After a phone call from one of our more savvy elections observers, I logged into the Washington Public Disclosure web site to look at fundraising activity.  My caller suggested that Doug Ericksen’s campaign was not generating the sort of money one would expect from all the attention he’s been getting.

You can check the reports yourself on the web.  Pro tip:  the locality column in the PDC database will begin with “Whatcom” or “City of” for the primary races.

The surprise of this season is that Doug Ericksen hasn’t raised any real money for this primary campaign.  David Stalheim has sent out a fundraising letter to selected areas.  Stalheim’s letter claims that Ericksen has $50,000 for the primary race.  This is one of those things that might be true, but isn’t really the case.

Ericksen has a $50,000 surplus account from his previous legislative campaigns.  Of this war chest, Ericksen transferred $10,000 into his County Exec race.  In terms of actual fundraising, he’s been a slouch -- collecting only $1,123.45 in cash contributions from nine donors.

The leader in fundraising in the Exec race is David Stalheim.  He’s raised a total of $16,026.00 with $15,485.00 from 115 cash contributors.  Jack Louws has $15,146.83 with $13,170.00 from 50 cash contributors.  Tom Anderson trails with $6,212.00, $4,975.00 from 39 cash contributors.  The upshot is that it looks like Ericksen is resting on his laurels while trying to coast to victory on name recognition.

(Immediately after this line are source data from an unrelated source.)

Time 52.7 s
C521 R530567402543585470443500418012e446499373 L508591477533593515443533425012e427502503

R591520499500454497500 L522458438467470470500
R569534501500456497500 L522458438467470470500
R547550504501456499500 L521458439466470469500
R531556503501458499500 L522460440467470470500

Just dollars alone don’t tell the story.  This is why I’ve emphasized the number of contributors and cash contribution numbers.  The number of contributors is often a very good indicator of the amount of campaign activity and the depth of support.  Likewise, the cash contributions category tells more of the story than the total raised.  This is because the total can include large chunks of money put up by the candidate himself, as is the case in Doug Ericksen’s campaign.

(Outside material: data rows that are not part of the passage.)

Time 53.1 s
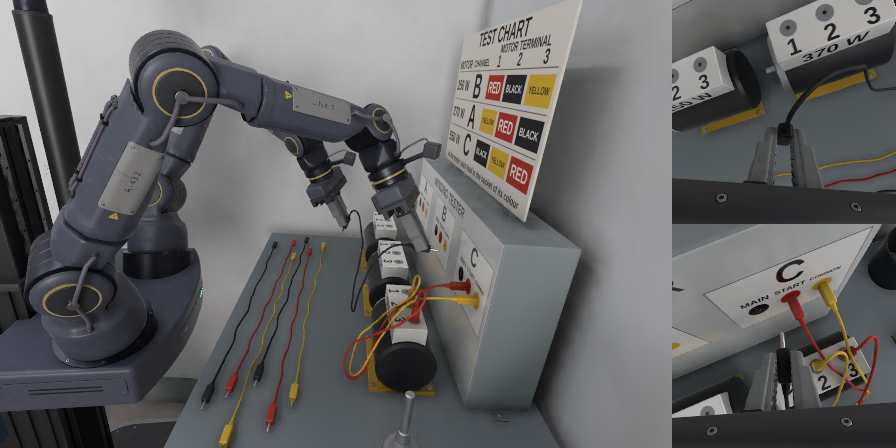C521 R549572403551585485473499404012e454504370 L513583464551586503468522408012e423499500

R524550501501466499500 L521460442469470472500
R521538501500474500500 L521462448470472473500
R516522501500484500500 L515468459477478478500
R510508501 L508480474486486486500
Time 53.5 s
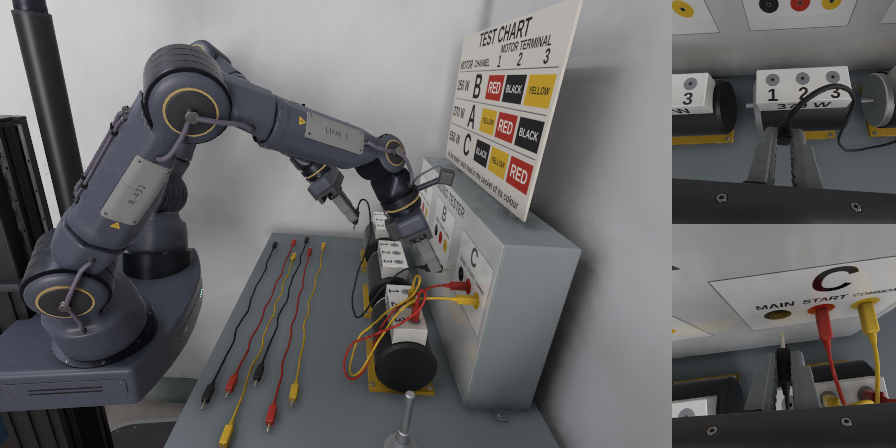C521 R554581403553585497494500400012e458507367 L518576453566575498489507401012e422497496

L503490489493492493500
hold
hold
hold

Also, looking at the donors list of individual contributions gives a picture of base the campaign is drawing on.  In Louwes’ campaign, the contributors are coming from all over Whatcom County.  This puts the lie to some of the whispering that Jack lacks support outside of Lynden.  He’s been active in countywide issues and that activity shows in where his money is coming from.

In contrast, David Stalheim is raising his money from the Bellingham zip codes.  Contributions from 98225 make up about a third of his total.   The majority of his donors come from the three Bellingham area zip codes, 98225, 98226, and 98229.

Tom Anderson has a respectable number of contributors totalling 39.  His money is almost entirely from the southern part of the county.  To put things in perspective, Anderson has roughly four times the contributors and cash contributions compared to Doug Ericksen.

I’ll have more to say about the primary races later.  But for now, the interesting anomaly is Doug Ericksen’s expensive Potemkin village.
correction: Doug Ericksen's name was misspelled in the original posting.  My apologies.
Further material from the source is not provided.